3.2. High-Temperature Behavior

In a last set of measurements, we investigated the thermal evolution of fs-written voids by means of an isochronal annealing process coupled with QPM measurements. Figure 4 provides an example of the normalized area of the voids as a function of the annealing temperature. Three different cases are illustrated, varying the energy of the laser direct writing. As observed from the inset (at key temperature steps, RT, 1050 °C, 1150 °C and 1250 °C), there is significant evolution of the microvoid shapes. First, the microvoids experience a significant reduction in size, to more than half of their original size, up to temperatures between 1150 °C and 1175 °C. All three then follow a similar behavior, although in different proportions, where the voids regrow and deform significantly up to 1250 °C. At 50 nJ, the void split into two or more sub-voids, which is also the case for other voids at other pulse energies. Moreover, at such high temperatures, the shell exhibiting a high phase around the void is still present.

4. Discussion

From the different measurement techniques used, we can coherently confirm the presence of a densified shell around the void.
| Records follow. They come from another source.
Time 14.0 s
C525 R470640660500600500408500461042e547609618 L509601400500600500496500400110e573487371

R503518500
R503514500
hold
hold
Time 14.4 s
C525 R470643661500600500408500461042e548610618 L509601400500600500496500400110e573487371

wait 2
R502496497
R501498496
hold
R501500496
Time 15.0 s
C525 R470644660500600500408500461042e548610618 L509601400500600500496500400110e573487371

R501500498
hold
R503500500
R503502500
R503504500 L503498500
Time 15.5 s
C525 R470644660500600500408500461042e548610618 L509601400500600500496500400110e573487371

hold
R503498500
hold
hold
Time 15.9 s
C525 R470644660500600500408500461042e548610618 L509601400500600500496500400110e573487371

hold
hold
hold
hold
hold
Indeed, while QPM reveals a positive phase contrast that may indicate either a densification or a migration of chemical species, from our STEM analysis, we can see that the latter is not the case. Additionally, from both strain relaxation measured by AFM and vibrational measurements from IR s-SNOM, we were able to provide clear evidence of localized densification. We also notice that this densified shell remains present at very high temperatures, even after the 30 min annealing step at 1250 °C, thus suggesting its formation under a high-pressure high-temperature mechanism.
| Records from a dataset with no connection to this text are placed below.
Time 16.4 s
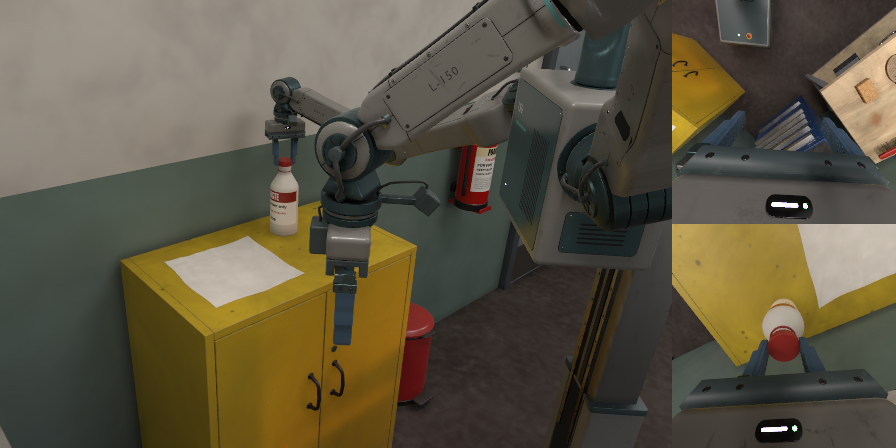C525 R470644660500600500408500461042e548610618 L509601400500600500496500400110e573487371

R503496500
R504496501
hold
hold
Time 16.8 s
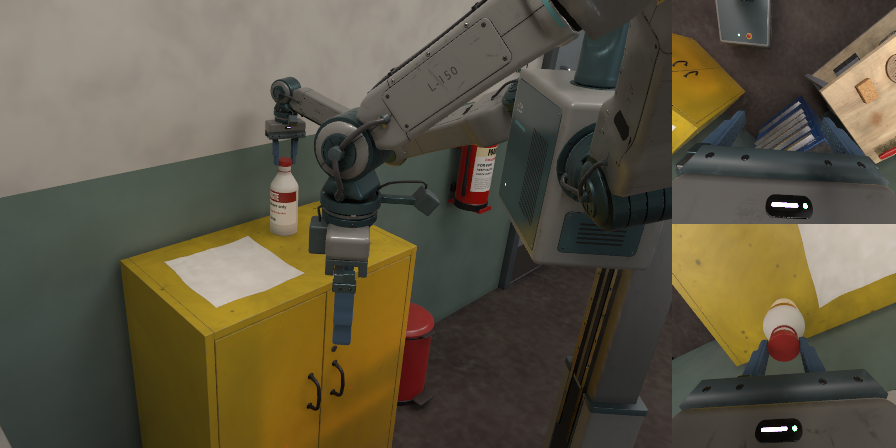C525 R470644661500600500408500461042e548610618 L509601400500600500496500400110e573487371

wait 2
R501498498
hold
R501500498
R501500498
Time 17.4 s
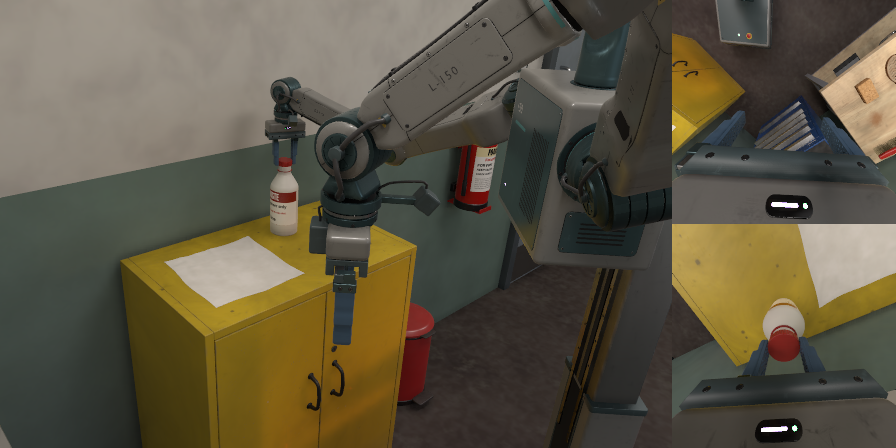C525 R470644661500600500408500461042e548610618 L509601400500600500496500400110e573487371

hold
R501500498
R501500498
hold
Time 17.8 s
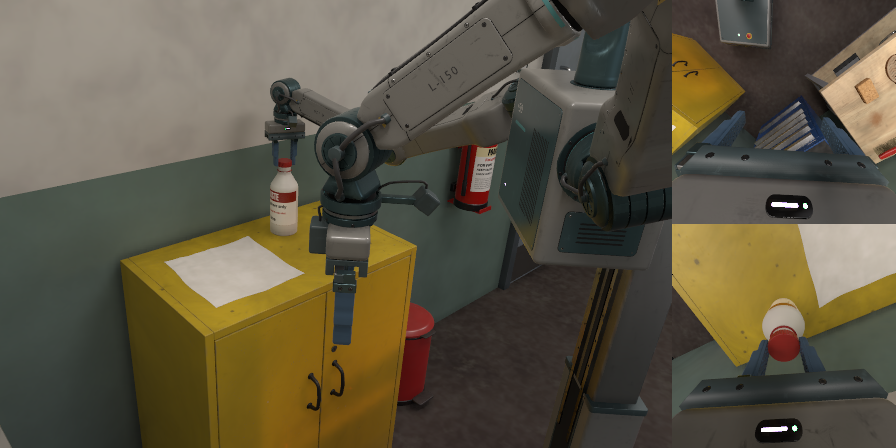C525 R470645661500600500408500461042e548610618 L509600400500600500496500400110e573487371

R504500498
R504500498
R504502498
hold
Indeed, under strong focusing conditions, the process of fs-laser direct writing can trigger high levels of electron excitation. If the carrier plasma density goes beyond the critical value, the energy density can overcome the cohesion energy of the material. In short, the focal volume acts as a kind of microreactor with high pressures of up to 200 GPa [14] and temperatures higher than the glass softening temperature [33]. At short timescales, this creates a pressure difference between the center and periphery of the focal volume and ionic pressures can grow to values that exceed the mechanical strength of silica (~75 GPa [34]). This pressure difference induces a shockwave in the material towards the periphery of the plasma zone. This shockwave is followed by a rarefaction wave, accompanied by a relaxation wave, leading to a strong temperature increase. This results in a central area with low refractive index changes and possible fractures at high energy, surrounded by a hot compressed shell. The mass initially contained in this volume is pushed out and compressed and the glass material is quenched in a densified glass state (high fictive temperature—high fictive pressure glassy state), and hence it has a higher refractive index [15,25]. Micro-Raman studies also confirm the presence of a densified shell in SiO2 [35] and GeO2 [36] glasses, accompanied by molecular oxygen formation within the voids.
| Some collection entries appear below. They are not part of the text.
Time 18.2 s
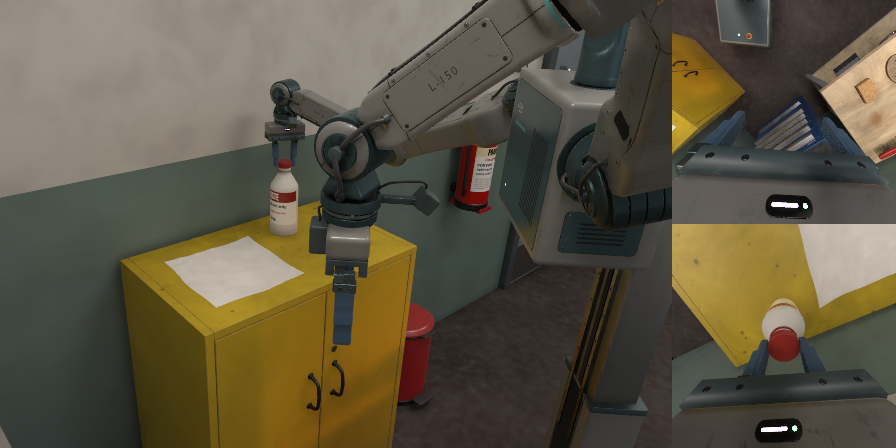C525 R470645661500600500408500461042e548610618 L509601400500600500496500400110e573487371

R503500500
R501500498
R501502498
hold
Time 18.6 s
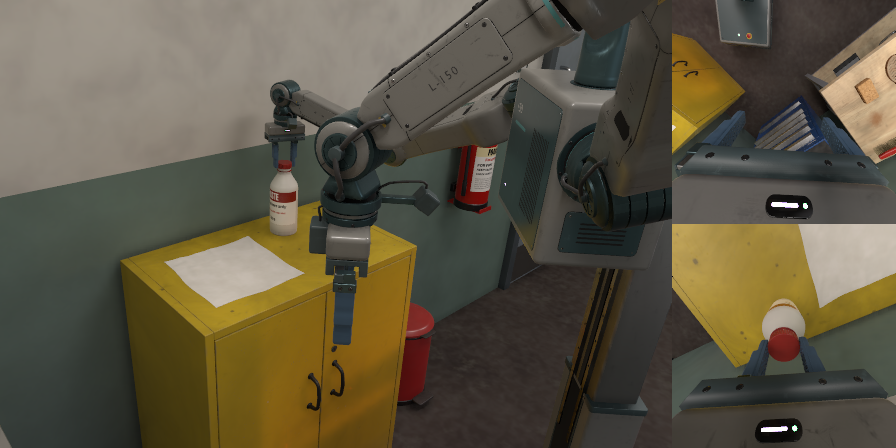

Let us now turn to the thermal stability. The effects of nanopore (type II regime) diameter as a function of temperature (from the Rayleigh–Plesset (R-P) equation) were investigated and discussed in [37]. As the initial nanopore diameter increases (from 50 nm to 150 nm), the annealing curves shift to higher temperatures (approx. 50 °C), resulting in a erasure temperature around 1100–1200 °C in SMF-28 [38]. Evolution at high temperatures also depends on the thermal history, such as pre/post-thermal treatments [19,39]. In the case of the microvoids, the shockwave not only induces a high fictive temperature but also a high fictive pressure shell, which might contribute to the observed higher thermal stability. Indeed, the higher the temperature during hot compression, the more stable the resulting densification is (e.g., a longer relaxation time τ [40]), associated with a narrower distribution of activation energy, and the more homogeneous the samples are [40]. This in turn influences the glass viscosity, enhancing the Young’s modulus but probably also the apparent surface tension ( σ ), resulting in highly stable voids. This view can be reinforced by the observed depletion of Ge atoms within voids and particularly in the densified shell that naturally results in a higher viscosity.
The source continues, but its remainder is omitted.